Not only are millennials the dominant force behind RV sales, but they’re also steering dealerships into a different mix of what’s on the lot.

Down, but not out, are the larger, higher-end motorhomes that became commonplace in the ’80s; very much in are smaller, less-expensive motorhomes along with conventional travel trailers and other towed vehicles.

“There’s a great contingent of people out there that feel less is more,” said Howard RV’s Mirrielees. “You’re losing size and space, but you’re getting everything that that 40-footer had in it, amenity-wise.”

Mirrielees cites easier maintenance and parking as well as affordable pricing as three key reasons why smaller motorhomes have taken off.

Not only can RV enthusiasts park at shopping centers and hotels more easily, he said, but “you can stay in any campgrounds you want” as opposed to the limited availability of National Park Service sites that accommodate Class-A motorhomes, the largest and roomiest vehicles.

A move from a Class-A to a Class-C motorhome can drop the length of a vehicle by as much as 16 feet, Mirrielees noted.

So-called “towables” are also fueling the industry’s record growth.

“The majority is towables. A good 80 percent is towables,” Creech at Rex & Sons said of his own dealership’s sales.

“The trend is being smaller, more compact,” he said, with younger, first-time buyers able to afford vehicles with an average purchase price in the twenties.

For Gina McCarty, a mother of three and the wife of a Marine who is often deployed, RV-ing is “the greatest thing we ever did for our family,” she believes.

When husband, Tom, is away from Camp Lejeune, mother and kids are on the go, RV-ing with a 32-foot Forest River Surveyor the couple bought at Howard RV. Sometimes, her parents join in on the fun.

And when Tom returned home recently, the couple and their 7-, 3- and 1-year-olds camped at Onslow Beach and at Yogi Bear’s Jellystone Park at Daddy Joe’s in Tabor City.

“Since we have bought the RV we have spent more time with our kids than we have in the past seven years,” she said.

RVIA data show that nationally, owners average five road trips a year and travel an average of 3,000 miles, and when they do so, having a vehicle that’s fully loaded with the latest creature comforts is important.

Tankless on-demand water heaters, refrigerators that run on gas, electric or even 12-volt batteries, solar power, lane-drift technology and automatic text notifications that provide maintenance alerts are all standard features or becoming so, said Creech and Mirrielees.

But it is dependable Wi-Fi, they say, that represents a “must” even in the Great Outdoors, with 75 percent of 2,500 owners and prospects surveyed by RVIA telling the trade group they think reliable connection to the internet is important.

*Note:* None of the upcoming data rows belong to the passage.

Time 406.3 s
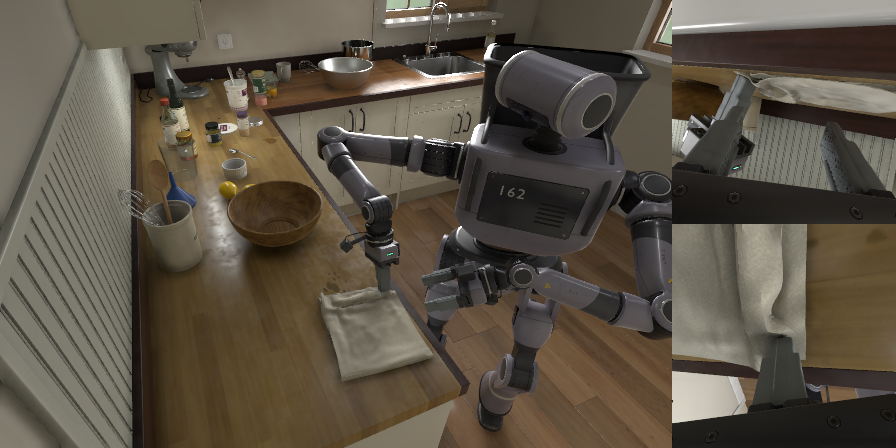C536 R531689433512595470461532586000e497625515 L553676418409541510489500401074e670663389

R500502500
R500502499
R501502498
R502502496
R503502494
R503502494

In that regard, Gina McCarty may be an outlier.

While electronic devices may keep her kids occupied when it’s raining, she said, she’s not in favor of raising “tablet-indulged children.”

Creech, the father of three daughters, also sees RV-ing as a way to ween kids off electronics, at least temporarily. With handhelds at home, he said, “everyone will be in their own little world.”

Did the recent hurricane-induced spike in gas prices slow sales?

“Folks that enjoy this lifestyle are going to do this lifestyle,” Creech responded.

While RV owners may cut back on long-distance trips during an energy crisis, an increasing number of them have started using their “home away from home” to run daily errands, attend sporting events and engage in other activities in their community, Creech and Mirrielees said.

“Ten years ago, nobody was buying an RV just to go from Point A to Point B,” Mirrielees said.

Then again, 10 years ago, not many people were buying RVs at all.

With the RV lifestyle enjoying a record-breaking surge in popularity, Rex & Sons has doubled its staff since the height of the recession and is now starting to search for two more employees.

At Howard RV, Mirrielees is also upbeat.

The company will close 2017 with even stronger sales than last year “unless a meteor falls on top of our dealership,” he said.